Во время блокады Алексей Черновский потерял жену и сына — известного гидробиолога.
— На его глазах таяли его внуки, Миша и Танечка. Он слабел, это чувствуется по записям, — Людмила Баклан перелистывает страницы дневника ученого. — Первая тетрадь заканчивается записью от 9 апреля: «Пронизывающая сырость и холод в комнате. Очень ослаб, о своей болезни не буду говорить, здесь не место». С 10 апреля он пишет в другой тетради, отмечая, что она не представляет интереса для истории. Последняя запись от 27 апреля 1942 года адресована его коллеге Анне Зеленовой: «Милая Анна Ивановна! Вы остаетесь единственным и самым дорогим моим передатчиком... Позаботьтесь, чтобы сохранилась хоть небольшая память, след о небольшом историке города Алексее Алексеевиче Черновском... Очень жаль уходить из жизни». Ему было 60 лет.
После смерти историка свой дневник вела и сотрудник Гатчинского дворца-музея Ирина Янченко.

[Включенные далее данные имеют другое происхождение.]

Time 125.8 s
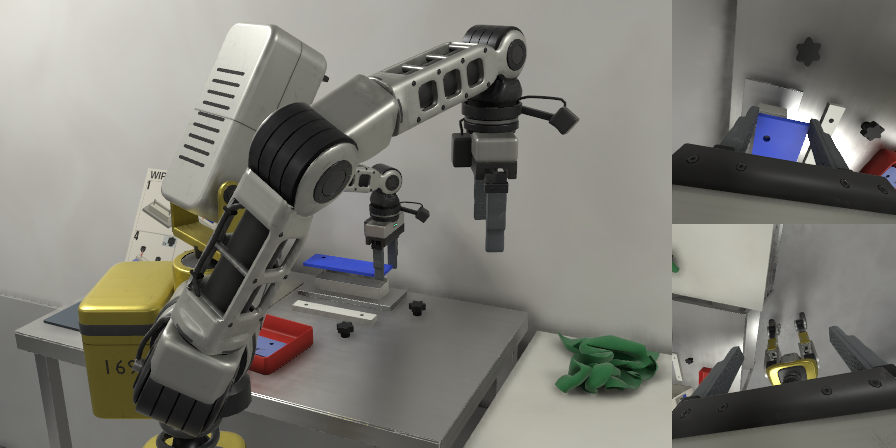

— Ее записи более скупые, более сдержанные. Сообщения о культурной жизни города — о выставках, лекциях, первой экскурсии по Ленинграду весной 1943 года, — поясняет Людмила Баклан. — Ирина Янченко погибла под артобстрелом, возвращаясь с дежурства в Исаакиевском соборе 8 августа 1943 года. Ее муж погиб на Ленинградском фронте, от голода умерли дочка и отец.
Дневник на двери
Помимо дневников блокадников, в рукописном фонде хранится и весьма необычный экспонат — дверные филенки (декоративная основа в каркасе двери) с записями, которые ленинградский офицер Алексей Малыгин сделал для находившейся в эвакуации жены.

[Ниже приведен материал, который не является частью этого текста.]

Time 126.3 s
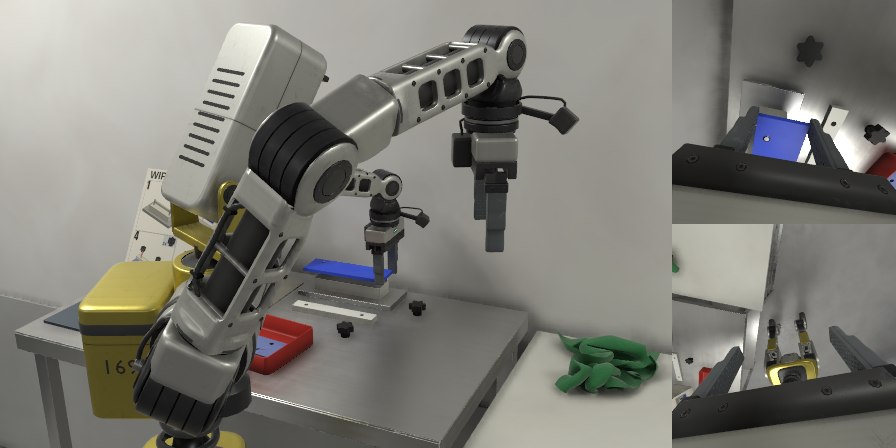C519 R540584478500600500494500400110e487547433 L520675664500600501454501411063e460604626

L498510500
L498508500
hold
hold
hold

Первая запись датирована 3 сентября 1941 года: «Был дома. Алеша». Так Алексей Малыгин обозначал, что он жив и приходил домой. Один раз он записал, что потерял ключ, ему пришлось взломать замок. Последняя запись от 11 марта 1943 года: «После двухмесячных боев остался жив. Теперь нас расформировали, ухожу в другую часть и снова в бой».
Экспонировались они лишь однажды, в 2005 году — проблема в том, что методики, которая позволила бы гарантированно сохранять подобные записи, не существует.
Кроме того, в помещении музея на Английской набережной можно ознакомиться с изобретенным ученым Физико-технического института АН СССР Наумом Рейновым уникальным прибором, который называется «прогибограф». С его помощью регистрировали колебания льда на Ладожском озере и разрабатывали правила передвижения по Дороге жизни.